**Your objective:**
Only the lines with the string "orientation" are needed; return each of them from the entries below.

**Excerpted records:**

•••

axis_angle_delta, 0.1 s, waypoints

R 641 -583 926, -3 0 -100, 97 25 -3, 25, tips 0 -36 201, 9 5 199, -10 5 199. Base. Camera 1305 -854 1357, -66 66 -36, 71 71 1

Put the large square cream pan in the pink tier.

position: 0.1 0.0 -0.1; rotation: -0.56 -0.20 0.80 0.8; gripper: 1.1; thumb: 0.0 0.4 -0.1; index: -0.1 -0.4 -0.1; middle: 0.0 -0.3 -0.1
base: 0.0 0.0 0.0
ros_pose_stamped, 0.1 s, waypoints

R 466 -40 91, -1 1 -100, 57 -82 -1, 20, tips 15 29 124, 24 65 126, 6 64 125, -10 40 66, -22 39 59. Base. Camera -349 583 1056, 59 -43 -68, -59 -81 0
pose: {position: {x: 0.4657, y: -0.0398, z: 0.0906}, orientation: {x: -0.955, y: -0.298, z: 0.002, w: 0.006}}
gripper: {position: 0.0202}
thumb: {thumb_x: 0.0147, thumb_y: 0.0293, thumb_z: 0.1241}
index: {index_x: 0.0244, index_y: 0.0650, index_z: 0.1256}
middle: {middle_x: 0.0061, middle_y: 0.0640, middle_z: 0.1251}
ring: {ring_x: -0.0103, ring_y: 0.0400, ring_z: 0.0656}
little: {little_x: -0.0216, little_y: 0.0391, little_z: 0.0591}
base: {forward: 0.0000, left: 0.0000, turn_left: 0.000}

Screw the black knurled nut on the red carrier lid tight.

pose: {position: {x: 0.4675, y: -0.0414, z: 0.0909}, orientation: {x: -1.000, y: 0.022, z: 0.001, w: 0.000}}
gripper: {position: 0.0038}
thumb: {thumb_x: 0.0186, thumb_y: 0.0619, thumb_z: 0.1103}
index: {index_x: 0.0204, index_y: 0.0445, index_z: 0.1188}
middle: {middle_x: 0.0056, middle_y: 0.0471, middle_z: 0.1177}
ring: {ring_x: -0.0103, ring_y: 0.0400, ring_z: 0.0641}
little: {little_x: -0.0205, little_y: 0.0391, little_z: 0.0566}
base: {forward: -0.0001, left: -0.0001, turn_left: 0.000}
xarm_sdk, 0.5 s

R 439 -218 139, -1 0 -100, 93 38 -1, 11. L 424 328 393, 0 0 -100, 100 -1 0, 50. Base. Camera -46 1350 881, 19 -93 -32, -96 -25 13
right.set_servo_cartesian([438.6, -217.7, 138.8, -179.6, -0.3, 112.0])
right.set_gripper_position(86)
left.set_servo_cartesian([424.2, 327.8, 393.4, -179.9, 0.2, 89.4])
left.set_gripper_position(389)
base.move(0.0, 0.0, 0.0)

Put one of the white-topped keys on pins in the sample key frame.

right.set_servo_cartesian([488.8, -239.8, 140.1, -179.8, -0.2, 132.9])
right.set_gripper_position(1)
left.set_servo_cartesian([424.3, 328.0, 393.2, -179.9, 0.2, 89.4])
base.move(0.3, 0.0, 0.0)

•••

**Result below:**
pose: {position: {x: 0.4657, y: -0.0398, z: 0.0906}, orientation: {x: -0.955, y: -0.298, z: 0.002, w: 0.006}}
pose: {position: {x: 0.4675, y: -0.0414, z: 0.0909}, orientation: {x: -1.000, y: 0.022, z: 0.001, w: 0.000}}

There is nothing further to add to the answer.